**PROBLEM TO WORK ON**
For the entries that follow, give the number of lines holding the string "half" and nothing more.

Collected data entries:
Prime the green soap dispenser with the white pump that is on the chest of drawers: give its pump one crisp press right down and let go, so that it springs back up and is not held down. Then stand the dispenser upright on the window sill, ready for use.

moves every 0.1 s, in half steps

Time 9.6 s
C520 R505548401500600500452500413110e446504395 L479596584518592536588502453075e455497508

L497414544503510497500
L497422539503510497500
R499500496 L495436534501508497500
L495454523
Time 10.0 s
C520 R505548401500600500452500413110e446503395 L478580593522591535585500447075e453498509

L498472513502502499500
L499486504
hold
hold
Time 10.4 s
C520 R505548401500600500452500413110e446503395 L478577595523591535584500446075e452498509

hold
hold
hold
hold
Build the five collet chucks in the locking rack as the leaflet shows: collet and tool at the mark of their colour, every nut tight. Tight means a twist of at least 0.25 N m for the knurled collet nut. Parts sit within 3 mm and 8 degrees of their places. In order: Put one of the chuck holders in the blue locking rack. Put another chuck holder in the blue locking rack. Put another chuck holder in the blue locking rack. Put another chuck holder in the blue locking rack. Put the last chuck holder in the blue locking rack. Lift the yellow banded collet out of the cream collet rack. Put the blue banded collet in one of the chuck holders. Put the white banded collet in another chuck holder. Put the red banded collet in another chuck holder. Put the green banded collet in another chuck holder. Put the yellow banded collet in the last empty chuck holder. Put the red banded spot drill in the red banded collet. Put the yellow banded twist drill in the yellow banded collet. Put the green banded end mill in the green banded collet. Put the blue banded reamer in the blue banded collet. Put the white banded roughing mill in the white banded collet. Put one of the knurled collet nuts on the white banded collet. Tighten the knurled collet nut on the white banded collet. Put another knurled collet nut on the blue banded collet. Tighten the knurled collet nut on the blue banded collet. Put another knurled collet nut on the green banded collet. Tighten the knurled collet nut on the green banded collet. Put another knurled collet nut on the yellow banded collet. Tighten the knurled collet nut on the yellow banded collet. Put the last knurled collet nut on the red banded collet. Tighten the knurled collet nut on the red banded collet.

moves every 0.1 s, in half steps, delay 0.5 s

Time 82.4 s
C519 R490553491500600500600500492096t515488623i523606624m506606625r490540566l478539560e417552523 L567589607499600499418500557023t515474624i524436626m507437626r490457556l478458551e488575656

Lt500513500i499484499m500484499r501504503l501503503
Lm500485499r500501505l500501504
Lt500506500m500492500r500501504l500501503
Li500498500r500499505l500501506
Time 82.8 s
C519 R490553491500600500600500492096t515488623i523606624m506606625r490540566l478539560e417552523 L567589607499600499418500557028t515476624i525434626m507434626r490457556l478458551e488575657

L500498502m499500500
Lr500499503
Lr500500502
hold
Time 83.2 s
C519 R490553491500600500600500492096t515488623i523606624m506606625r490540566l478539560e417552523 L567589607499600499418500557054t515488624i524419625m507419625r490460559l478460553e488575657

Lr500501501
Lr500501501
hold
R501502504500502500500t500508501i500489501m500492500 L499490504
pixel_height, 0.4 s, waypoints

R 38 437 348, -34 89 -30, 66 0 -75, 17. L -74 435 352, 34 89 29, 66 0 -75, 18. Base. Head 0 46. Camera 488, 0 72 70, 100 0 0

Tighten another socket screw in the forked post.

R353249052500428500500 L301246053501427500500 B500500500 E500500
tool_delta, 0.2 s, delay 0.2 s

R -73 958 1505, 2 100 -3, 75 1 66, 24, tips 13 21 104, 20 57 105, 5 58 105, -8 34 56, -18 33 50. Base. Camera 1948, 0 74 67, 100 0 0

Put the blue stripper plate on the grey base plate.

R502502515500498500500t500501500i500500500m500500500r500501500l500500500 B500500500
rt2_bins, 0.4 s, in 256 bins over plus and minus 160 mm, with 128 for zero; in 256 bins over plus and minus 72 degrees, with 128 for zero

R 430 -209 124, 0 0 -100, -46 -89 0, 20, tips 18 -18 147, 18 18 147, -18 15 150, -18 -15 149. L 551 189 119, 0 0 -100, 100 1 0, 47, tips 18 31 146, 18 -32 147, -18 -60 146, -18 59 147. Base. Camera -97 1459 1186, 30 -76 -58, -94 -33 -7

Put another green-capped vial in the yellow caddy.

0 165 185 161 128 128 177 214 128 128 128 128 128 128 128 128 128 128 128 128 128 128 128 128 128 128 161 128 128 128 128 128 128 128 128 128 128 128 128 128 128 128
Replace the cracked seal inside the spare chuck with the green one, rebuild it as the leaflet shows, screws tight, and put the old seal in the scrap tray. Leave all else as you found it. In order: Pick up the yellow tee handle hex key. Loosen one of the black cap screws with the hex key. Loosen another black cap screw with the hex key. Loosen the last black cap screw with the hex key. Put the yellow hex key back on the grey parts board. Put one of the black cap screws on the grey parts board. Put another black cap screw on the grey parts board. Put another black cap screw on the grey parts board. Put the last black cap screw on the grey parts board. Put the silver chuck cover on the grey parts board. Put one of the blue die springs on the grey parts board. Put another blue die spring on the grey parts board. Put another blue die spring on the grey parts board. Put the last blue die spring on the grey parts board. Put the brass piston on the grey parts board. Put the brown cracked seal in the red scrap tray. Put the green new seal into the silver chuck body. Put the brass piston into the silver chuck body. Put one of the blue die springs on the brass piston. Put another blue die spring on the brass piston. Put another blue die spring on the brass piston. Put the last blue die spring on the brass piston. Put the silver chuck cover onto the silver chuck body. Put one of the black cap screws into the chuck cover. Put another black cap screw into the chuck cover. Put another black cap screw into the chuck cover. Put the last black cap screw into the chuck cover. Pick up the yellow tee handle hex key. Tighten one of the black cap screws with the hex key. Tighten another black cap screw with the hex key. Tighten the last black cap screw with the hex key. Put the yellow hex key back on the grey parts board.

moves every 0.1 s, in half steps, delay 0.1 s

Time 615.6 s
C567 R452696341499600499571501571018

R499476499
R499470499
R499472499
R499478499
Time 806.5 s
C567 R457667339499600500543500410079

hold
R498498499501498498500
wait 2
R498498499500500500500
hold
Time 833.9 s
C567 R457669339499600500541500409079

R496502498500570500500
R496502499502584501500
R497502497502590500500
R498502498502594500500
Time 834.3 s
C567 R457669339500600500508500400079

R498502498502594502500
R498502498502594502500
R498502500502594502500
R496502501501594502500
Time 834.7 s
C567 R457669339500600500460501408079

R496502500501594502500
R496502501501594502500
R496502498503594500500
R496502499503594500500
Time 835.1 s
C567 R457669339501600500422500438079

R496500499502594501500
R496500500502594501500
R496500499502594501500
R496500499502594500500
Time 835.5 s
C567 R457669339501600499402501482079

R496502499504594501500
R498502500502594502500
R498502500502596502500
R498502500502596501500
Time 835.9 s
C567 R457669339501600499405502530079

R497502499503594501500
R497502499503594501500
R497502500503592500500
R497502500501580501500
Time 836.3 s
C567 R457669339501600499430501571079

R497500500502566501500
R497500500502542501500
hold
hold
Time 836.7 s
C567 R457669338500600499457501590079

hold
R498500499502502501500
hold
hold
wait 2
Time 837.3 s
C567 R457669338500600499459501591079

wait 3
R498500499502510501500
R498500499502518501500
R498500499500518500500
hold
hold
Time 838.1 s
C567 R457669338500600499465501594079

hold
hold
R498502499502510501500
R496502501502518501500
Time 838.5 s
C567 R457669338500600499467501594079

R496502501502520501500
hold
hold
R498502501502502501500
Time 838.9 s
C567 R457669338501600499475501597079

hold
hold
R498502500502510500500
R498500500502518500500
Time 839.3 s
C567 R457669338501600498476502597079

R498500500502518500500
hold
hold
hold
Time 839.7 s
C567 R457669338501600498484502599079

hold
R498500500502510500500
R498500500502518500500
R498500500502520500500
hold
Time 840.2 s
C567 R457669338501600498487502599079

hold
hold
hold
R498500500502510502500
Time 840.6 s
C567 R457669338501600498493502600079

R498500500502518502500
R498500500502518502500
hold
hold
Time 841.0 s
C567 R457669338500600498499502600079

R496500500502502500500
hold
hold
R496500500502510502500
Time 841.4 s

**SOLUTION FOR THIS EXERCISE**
3